Secret Tax Strategies of the Super Wealthy
Recently, ProPublica published an article about “secret IRS files” indicating that wealthy Americans utilize methods to avoid paying taxes. Immediately, it attempts to stoke the flames of class warfare insinuating that people are gaming the system and not paying their fair share.
We encourage everyone to read the article. However, ProPublica concludes that none of the people highlighted appear to have done anything wrong. Instead, they (or their advisors) took the time to read the IRS tax code and structure their assets efficiently.
This seems entirely logical.
The crux of the article is that seven American’s grew their net worth into the billions while paying very little in income taxes. Seven people is hardly a large enough sampling population to derive a meaningful conclusion.
Tax rates and structures are voted on by politicians. The rest of us deal with the consequences. Unfortunately, the tax code is thousands of pages and often has contradictory or opaque rules. Given this, wealthy people have the resources to decipher an overly complicated tax code and use it to make efficient decisions.
Poor people do not have the resources to hire similar tax experts. However, approximately half of American’s pay no federal income tax either. As such, it is true that wealthy American’s pay low tax rates, but they still pay the majority of the tax dollars collected by the federal government.
As such, it is worth offering ten tips for average “non-billionaire” Americans to make their lives more tax efficient.
- Fund a traditional or Roth IRA for you or your spouse. Depending upon your income, this may be tax deductible. Even if you make too much money, a contribution to a traditional IRA still grows in a tax-deferred manner. A Roth does not provide an upfront tax deduction. However, the earnings grow in a tax-exempt manner. The longer you leave it to grow, the greater the benefit.
- Fund a 401k. A traditional 401k can lower your current taxes and grow your savings in a tax deferred manner while a Roth 401k trades the upfront tax deduction for tax-exempt growth. Furthermore, a 401k may benefit from employer matching contributions.

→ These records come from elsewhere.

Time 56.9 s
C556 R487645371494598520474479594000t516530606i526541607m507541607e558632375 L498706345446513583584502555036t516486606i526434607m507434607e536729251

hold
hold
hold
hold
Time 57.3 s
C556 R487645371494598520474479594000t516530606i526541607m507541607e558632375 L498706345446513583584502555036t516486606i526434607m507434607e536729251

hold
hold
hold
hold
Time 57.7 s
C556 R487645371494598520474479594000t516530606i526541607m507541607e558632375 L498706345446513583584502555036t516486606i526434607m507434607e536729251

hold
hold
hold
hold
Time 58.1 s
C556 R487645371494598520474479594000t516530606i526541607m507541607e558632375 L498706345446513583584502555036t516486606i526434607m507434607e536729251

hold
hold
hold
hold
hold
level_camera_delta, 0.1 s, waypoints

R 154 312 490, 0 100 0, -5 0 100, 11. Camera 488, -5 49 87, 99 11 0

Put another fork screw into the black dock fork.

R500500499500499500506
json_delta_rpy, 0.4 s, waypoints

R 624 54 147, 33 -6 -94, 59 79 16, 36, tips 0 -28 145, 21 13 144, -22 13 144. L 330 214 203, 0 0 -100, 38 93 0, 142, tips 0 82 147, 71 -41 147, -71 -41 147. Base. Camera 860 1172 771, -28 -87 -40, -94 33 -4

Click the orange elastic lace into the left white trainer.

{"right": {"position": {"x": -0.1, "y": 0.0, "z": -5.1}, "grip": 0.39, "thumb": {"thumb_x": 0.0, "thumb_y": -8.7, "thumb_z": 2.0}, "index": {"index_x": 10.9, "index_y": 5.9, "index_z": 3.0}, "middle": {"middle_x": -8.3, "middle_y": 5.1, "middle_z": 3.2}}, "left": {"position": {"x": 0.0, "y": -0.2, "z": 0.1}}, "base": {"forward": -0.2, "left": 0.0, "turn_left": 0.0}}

- Make charitable donations. There are many rules when it comes to charitable donations. However, charitable donations are deductible up to 60% of a taxpayer’s adjusted gross income.
- Elderly people who have Required Minimum Distributions can donate all, or a portion, of their RMD directly to a charity. In the process, the distribution is not taxed, and the charity receives the full benefit.
- Losses offset gains. Assume you sold a stock producing a $10,000 gain. You can scour your portfolio throughout the remainder of the year looking for other assets trading at a loss. If you sell a losing position, the loss offsets gains dollar for dollar.
- Let compounding be your friend. In 1987 Warren Buffett added Coca-Cola to the Berkshire Hathaway portfolio between $2 and $3 per share. Today, that asset trades for $55 per share producing more than a 20X increase. And yet, Berkshire has zero taxes on the deferred gain. The capital gains tax is not a tax on gains. It is a tax on the transaction of selling. Choose wisely and trade as little as possible.
- Buy a house and deduct mortgage expenses. Taxpayers can deduct mortgage interest on up to $750,000 in principal.
- A homeowner can take out a home equity loan. This allows them to leave existing assets invested while unlocking cash in an otherwise illiquid asset. Furthermore, the interest paid may be tax deductible.
- Borrow against your taxable brokerage account. If you have “marginable” assets in a taxable brokerage account, your broker can set up the ability to borrow against these assets. As such, this allows you to access liquidity and you can become your own quasi-bank.
- Start your own business. This allows you to run legitimate expenses through the business. These expenses function to lower taxable earnings from the business. In the case of most billionaires, they started a business and continued to invest and reinvest. As they expanded, expenses lower taxable income. If done well, they built value that offered increased employment and value creation while managing their tax bill.
Knowing the rules of the tax code makes logical sense for all Americans. This type of knowledge will not only help make you rich, but it can lower your taxes in the process!